The mathematical modeling of various real life applications leads to systems of ordinary differential equations which include crucial properties like the positivity of the solution as well as the conservation of mass or energy. Based on the fundamental work of Burchard et al. (2003), unconditionally positive and conservative modified Patankar–Runge–Kutta schemes (MPRK) are available. These methods are highly stable and often outperform standard Runge–Kutta schemes.

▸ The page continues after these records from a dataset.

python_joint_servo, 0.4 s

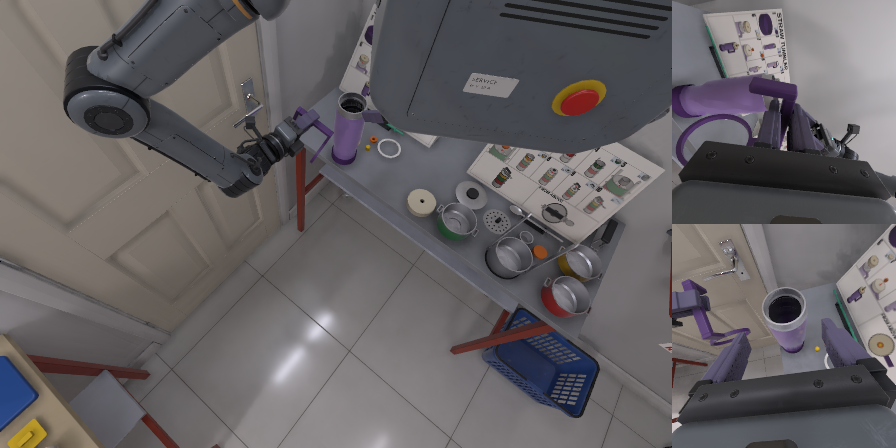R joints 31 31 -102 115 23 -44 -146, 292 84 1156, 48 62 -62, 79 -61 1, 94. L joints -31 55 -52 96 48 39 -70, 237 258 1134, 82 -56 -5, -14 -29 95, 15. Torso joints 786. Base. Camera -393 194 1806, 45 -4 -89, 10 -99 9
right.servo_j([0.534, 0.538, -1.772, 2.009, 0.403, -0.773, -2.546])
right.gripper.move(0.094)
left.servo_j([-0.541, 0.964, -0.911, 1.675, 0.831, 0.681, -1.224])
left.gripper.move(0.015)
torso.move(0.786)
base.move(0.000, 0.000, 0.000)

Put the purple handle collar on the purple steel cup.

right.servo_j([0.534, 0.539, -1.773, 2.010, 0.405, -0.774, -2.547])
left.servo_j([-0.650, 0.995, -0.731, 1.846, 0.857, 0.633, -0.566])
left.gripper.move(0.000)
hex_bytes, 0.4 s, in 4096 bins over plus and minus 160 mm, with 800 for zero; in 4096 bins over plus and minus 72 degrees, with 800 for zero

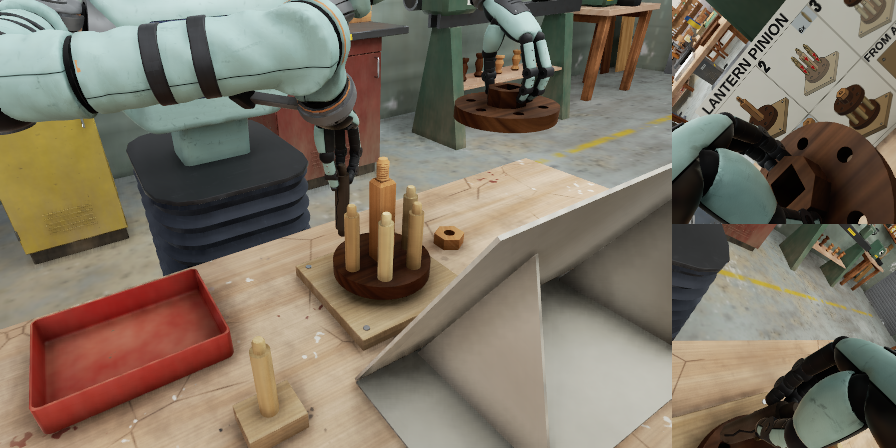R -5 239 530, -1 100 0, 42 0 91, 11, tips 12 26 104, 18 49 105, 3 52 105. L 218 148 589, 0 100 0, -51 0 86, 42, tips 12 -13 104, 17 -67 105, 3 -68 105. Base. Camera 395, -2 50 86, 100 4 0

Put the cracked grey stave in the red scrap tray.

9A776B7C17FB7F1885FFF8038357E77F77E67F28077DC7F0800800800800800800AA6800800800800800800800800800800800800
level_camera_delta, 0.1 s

In this article, we extend MPRK methods, named MPRKO methods, using Oliver’s approach (Oliver, 1975) to improve the accuracy of these schemes in the field of nonautonomous systems. The approach does not demand $\mathbf{A}\mathbf{e}=\mathbf{c}$ in the Butcher tableau $(\mathbf{A},\mathbf{b},\mathbf{c})$, where $\mathbf{e}={(1,\dots ,1)}^T$. Following the general analysis of MPRK schemes described in Kopecz and Meister (2018), positivity and mass conservation fundamental properties are proven and even conditions concerning the Patankar weights are given to get second order accuracy of the MPRKO methods. Finally, we consider different linear models and a non-linear epidemiological SEIR problem to confirm the theoretical results and to give reliable statements about the accuracy of the novel class of MPRKO methods.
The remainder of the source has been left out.